In the meantime, some of the thinkers had been thinking. They had heard about the plan for them to be given a cow and to have to drink its milk. They managed to get together, (whilst keeping two ells apart of course) and one of their number had written to the emperor requesting that he show them the cows first. Although Cloud tried his best to persuade the emperor not to accede to the request, the emperor thought this was fair (he was always a fair man), and agreed.

The following day the heralds went out and proclaimed that the emperor would enter the city with one of the cows to reassure the populace. The emperor came out of his palace in his finest clothes, a picture of elegance (although his hair looked rather disheveled as he always had trouble with it and detested hats). One of the cows ambled along behind, not looking very enthusiastic or, indeed, healthy. The cabinet ministers followed.

The city folk bowed and curtseyed as usual as the emperor passed, but when they saw the cow and its condition, they looked at each other in surprise. However, they said nothing as they were used to the government telling them what to do. (And don’t forget, little children, the crowds were not as dense as usual due to the two-ell rule, although sadly this did not apply to most of the individuals present).

Nevertheless, as the procession went on, it passed a family with several young children. The youngest, perhaps no more than five years old, exclaimed ‘What a skinny cow, mummy, it doesn’t look very well!’ ‘Hush dear’ whispered the mother. ‘But it is mummy, it is!’ he persisted.

The thinkers in the crowd then started saying to their neighbours, ‘You see, I told you so.’ Murmurs went round the crowds as the people started to realise that the cow was scrawny and thin and not nearly as good as their own cows. Cloud, who had been accompanying the emperor (at a safe distance of course), took fright at this, realised the game was up and tried to disappear into the people, although the two-ell rule made it rather difficult to be inconspicuous.

Somebody started laughing, and then somebody else joined in and slowly but surely everyone started to laugh (indeed, you could say the laughter became infectious!). At least, most people laughed. The emperor looked bemused, the Minister for Health looked decidedly sick, whilst the Chancellor fainted at the thought of all the wasted money.

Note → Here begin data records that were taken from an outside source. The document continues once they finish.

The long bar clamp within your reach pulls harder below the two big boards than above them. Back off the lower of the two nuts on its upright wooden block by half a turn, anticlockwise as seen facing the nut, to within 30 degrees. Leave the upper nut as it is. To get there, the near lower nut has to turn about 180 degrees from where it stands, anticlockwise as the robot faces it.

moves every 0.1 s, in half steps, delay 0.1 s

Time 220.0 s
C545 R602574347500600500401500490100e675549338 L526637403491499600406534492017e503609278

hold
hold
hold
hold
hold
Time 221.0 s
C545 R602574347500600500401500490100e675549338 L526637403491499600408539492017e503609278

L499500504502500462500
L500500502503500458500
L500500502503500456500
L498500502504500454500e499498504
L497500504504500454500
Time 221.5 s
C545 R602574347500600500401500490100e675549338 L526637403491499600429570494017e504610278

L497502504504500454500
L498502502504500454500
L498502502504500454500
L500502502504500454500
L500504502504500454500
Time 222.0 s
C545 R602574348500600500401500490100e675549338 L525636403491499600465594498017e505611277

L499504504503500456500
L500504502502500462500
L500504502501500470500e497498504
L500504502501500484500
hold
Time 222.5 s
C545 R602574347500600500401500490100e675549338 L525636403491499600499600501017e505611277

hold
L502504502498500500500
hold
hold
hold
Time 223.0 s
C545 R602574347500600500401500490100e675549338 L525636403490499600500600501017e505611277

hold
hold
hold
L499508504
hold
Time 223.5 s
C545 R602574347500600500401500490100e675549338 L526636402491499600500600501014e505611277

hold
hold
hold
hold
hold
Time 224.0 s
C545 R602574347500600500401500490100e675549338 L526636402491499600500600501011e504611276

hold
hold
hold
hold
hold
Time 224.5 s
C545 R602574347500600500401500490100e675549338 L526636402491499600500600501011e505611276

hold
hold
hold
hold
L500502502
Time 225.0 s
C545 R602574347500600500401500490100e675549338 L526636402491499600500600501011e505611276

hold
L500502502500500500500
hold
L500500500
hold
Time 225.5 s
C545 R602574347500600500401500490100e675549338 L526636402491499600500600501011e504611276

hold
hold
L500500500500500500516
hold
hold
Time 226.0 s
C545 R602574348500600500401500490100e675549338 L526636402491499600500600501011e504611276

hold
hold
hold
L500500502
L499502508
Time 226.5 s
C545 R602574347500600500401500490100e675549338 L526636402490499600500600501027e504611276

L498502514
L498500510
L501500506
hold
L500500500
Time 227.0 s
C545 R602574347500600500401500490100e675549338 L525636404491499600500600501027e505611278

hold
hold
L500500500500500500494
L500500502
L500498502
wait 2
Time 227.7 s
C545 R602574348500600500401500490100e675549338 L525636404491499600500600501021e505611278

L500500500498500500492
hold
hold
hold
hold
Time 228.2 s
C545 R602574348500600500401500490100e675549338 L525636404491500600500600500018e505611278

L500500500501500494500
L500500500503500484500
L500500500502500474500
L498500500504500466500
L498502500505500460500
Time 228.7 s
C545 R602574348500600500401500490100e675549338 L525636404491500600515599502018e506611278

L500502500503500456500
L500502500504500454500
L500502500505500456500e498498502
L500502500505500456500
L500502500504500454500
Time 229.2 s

And that, dear children, is the nearly the end of my tale. Well, the populace stopped laughing when they heard how much had been paid for the decrepit cows and that they would be taxed for years to come to make up the short fall in revenue.

As to the cows, well they were of no more value than dog meat, and were sold to a gentleman from the east for much less than the government paid for them. I heard it said perhaps only 20,000 Krona, but it may have been a little more. It was rumoured that the people of the country to which they went ate dogs, and it was thought that this might have been the cause of some of the diseases around the world the following year.

And as to what happened to the emperor, his cabinet and Cloud? Well, I will leave you to finish the story. You have good imaginations and will come up with something suitable. Oh, and don’t forget to include Billy, will you?